Auch bei Kelten sehr beliebt: Hercules (Detail der rekonstruierten Säule von Schwarzenacker)

Auch bei Kelten sehr beliebt: Hercules (Detail der rekonstruierten Säule von Schwarzenacker)

Auch wird oft eine Verbindung zwischen den Druiden mit einem Eichenkult postuliert; Plinius der Ältere vermutete, daß die Bezeichnung auf das altgriechische Wort für „Eiche“ zurückgeht. Auch die keltische Wurzel „dru“ für „Eiche“ steckt in dem Wort, so daß die Übersetzung des Wortes „Druide“ als „Eichenkundiger“ in der Wissenschaft heute gängig ist.

Ein gutes Beispiel für diese Übertragung keltischer Kultvorstellungen ist die 1964 gefundene Jupitergigantensäule aus Hausen an der Zaber, deren Säulentrommeln statt mit Schuppenbewuchs mit Eichenlaubblättern geschmückt sind.

Hierbei muß jedoch auch beachtet werden, daß die Eiche nicht nur ein typisch keltisches Symbol ist, sondern auch Jupiter selbst – beziehungsweise seinem griechischen Äquivalent Zeus – als heiliger Baum gilt, der in der Mythologie eine wichtige Rolle spielt, da Zeus im Orakel von Dodona aus dem Rauschen der Blätter einer Eiche weissagt. Insofern paßt die Verzierung einer Säule mit Eichenlaub zu beiden Kulturkreisen und kann in beide Richtungen gedeutet werden.

Die Baumstamm- und Schuppensymbolik der gallischen Jupitergigantensäulen ist deswegen zwar ein gut belegbares Indiz für einen Zusammenhang mit keltischem Baumkult, eindeutiger auf keltische Einflüsse hinweisend ist jedoch die Darstellung des Jupiters mit dem Rad.

Jupiter mit dem Rad

Opferszene an einer Jupitersäule mit Rad (Mosaikkalender aus St. Romain-en-Gal)
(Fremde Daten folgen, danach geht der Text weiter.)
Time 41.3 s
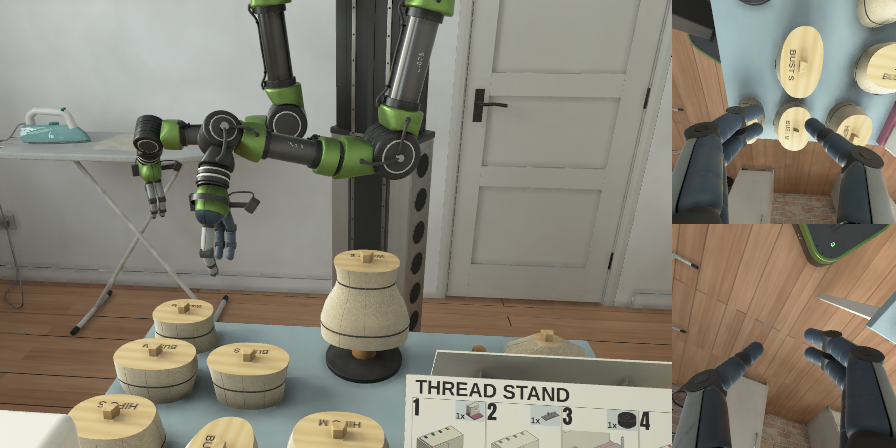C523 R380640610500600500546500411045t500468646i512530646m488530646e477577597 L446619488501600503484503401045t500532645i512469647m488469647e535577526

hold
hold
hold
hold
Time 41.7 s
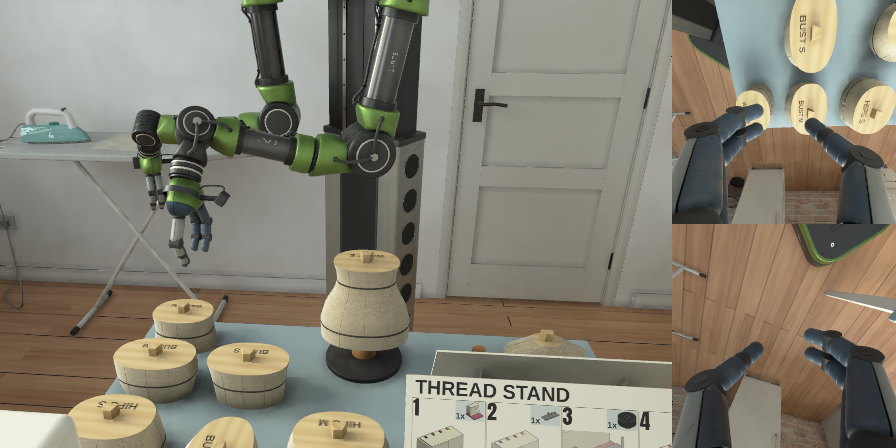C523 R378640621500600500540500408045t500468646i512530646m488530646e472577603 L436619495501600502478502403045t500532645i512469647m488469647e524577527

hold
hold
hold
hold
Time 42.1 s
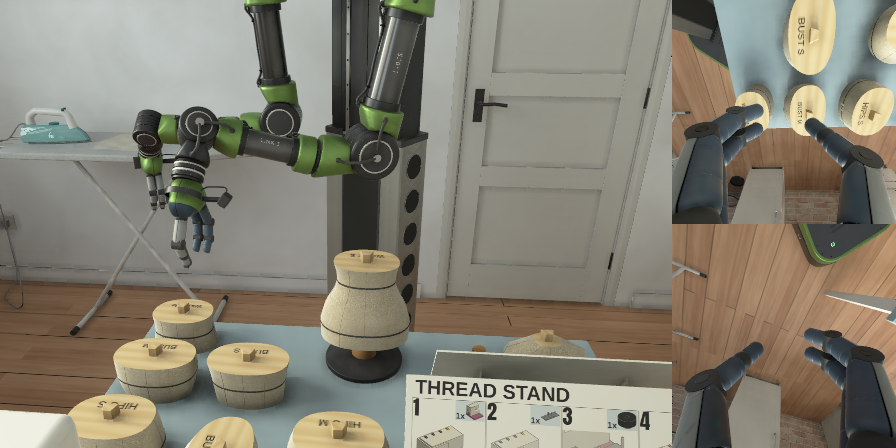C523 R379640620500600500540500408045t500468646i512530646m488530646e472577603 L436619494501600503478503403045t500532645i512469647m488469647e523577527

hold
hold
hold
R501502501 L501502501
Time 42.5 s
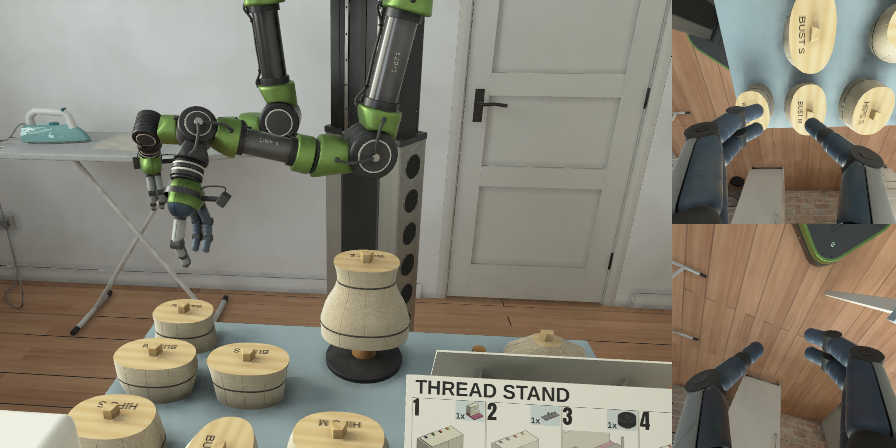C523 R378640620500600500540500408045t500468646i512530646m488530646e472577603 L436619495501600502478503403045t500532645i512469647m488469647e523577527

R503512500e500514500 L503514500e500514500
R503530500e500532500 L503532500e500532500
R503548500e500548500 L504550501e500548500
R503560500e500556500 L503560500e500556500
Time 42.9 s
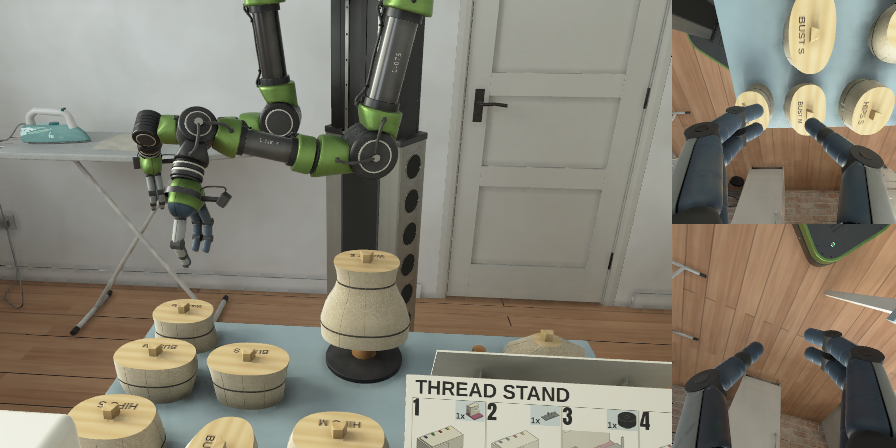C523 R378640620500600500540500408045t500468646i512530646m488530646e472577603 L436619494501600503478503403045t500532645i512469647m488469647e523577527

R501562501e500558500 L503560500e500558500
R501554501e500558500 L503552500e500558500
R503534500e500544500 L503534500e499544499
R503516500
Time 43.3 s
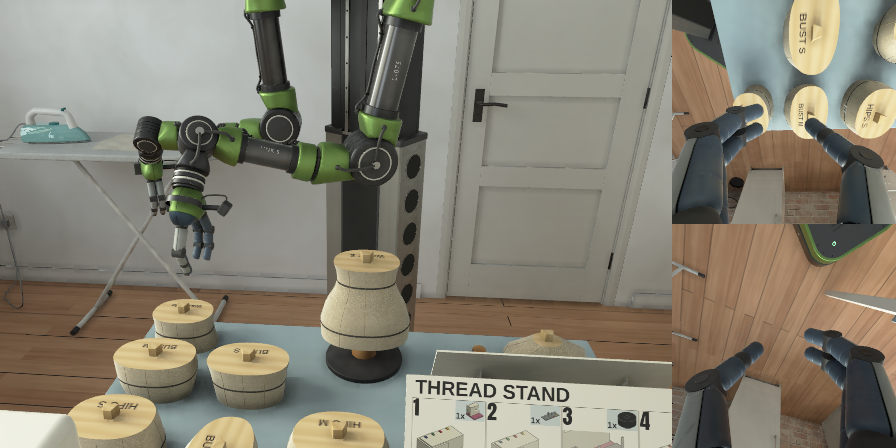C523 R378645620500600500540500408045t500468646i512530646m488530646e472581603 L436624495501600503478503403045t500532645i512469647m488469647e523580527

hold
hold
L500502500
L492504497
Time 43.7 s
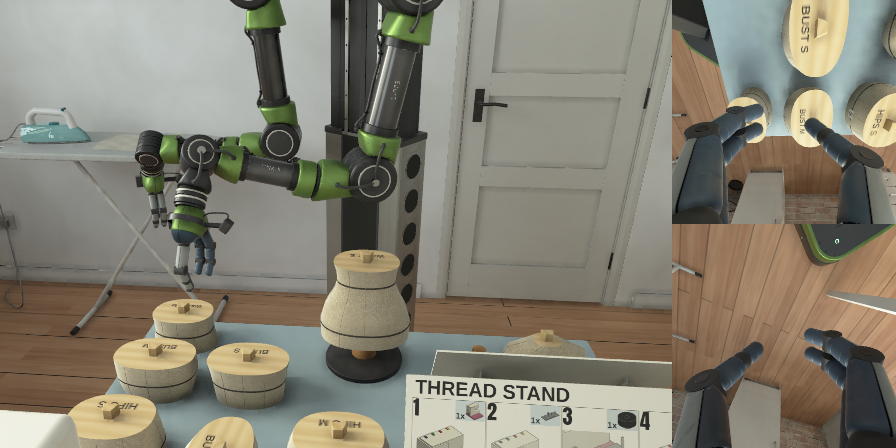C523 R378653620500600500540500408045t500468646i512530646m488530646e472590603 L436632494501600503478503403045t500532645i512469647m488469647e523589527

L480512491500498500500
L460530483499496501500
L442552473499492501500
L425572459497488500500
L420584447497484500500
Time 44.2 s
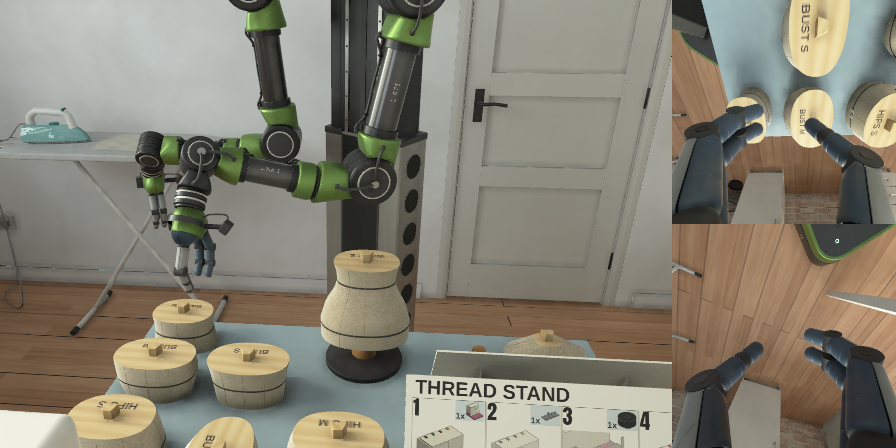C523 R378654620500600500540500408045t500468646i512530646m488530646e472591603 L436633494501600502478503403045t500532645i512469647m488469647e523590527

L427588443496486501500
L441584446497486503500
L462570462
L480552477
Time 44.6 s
Opferszene an einer Jupitersäule mit Rad (Mosaikkalender aus St. Romain-en-Gal)

Die Verbindung Jupiters mit dem Rad ist auch von anderen bildlichen Darstellungen aus dem gallo-römischen Raum bekannt. In Alzey gibt es die Darstellung eines auf dem Thron sitzenden Jupiters, dessen Thron an der Seite ein Radsymbol zeigt.

Das Rad gilt generell als ein Himmelssymbol, wobei es nicht nur als Sonnenrad auftritt, sondern auch als Donnerrad, was sich aus dem rumpelnden Geräusch eines fahrenden Wagens leicht erklären läßt.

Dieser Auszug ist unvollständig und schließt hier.